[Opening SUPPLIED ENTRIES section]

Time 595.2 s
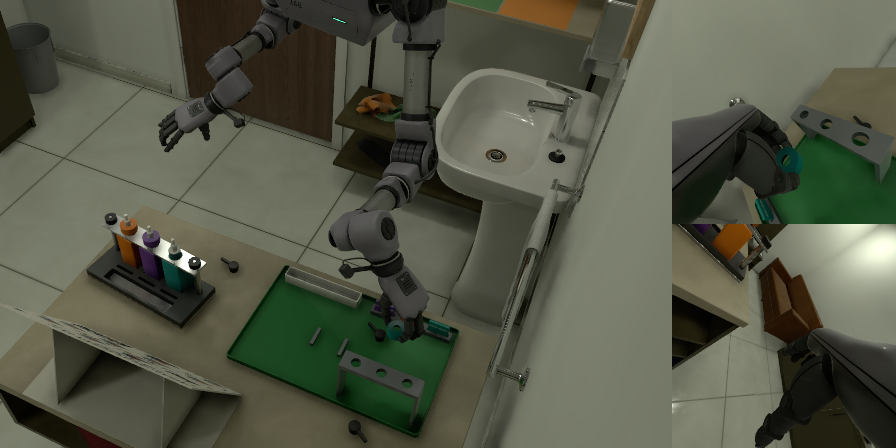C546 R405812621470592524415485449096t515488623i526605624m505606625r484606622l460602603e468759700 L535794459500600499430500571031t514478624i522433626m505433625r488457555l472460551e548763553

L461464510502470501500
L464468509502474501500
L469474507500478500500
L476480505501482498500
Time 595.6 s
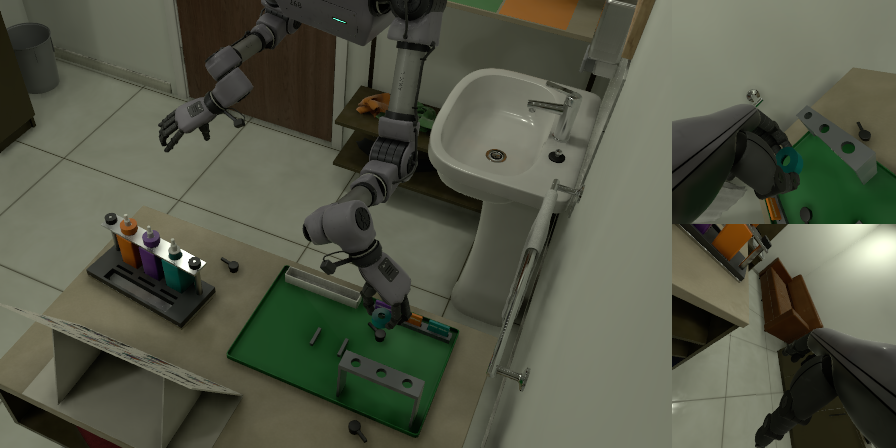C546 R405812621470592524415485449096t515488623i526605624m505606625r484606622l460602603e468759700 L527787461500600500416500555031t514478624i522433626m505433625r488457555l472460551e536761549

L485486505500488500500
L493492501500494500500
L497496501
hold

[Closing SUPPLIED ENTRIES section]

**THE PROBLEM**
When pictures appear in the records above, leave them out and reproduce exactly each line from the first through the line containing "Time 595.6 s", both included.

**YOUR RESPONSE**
Time 595.2 s
C546 R405812621470592524415485449096t515488623i526605624m505606625r484606622l460602603e468759700 L535794459500600499430500571031t514478624i522433626m505433625r488457555l472460551e548763553

L461464510502470501500
L464468509502474501500
L469474507500478500500
L476480505501482498500
Time 595.6 s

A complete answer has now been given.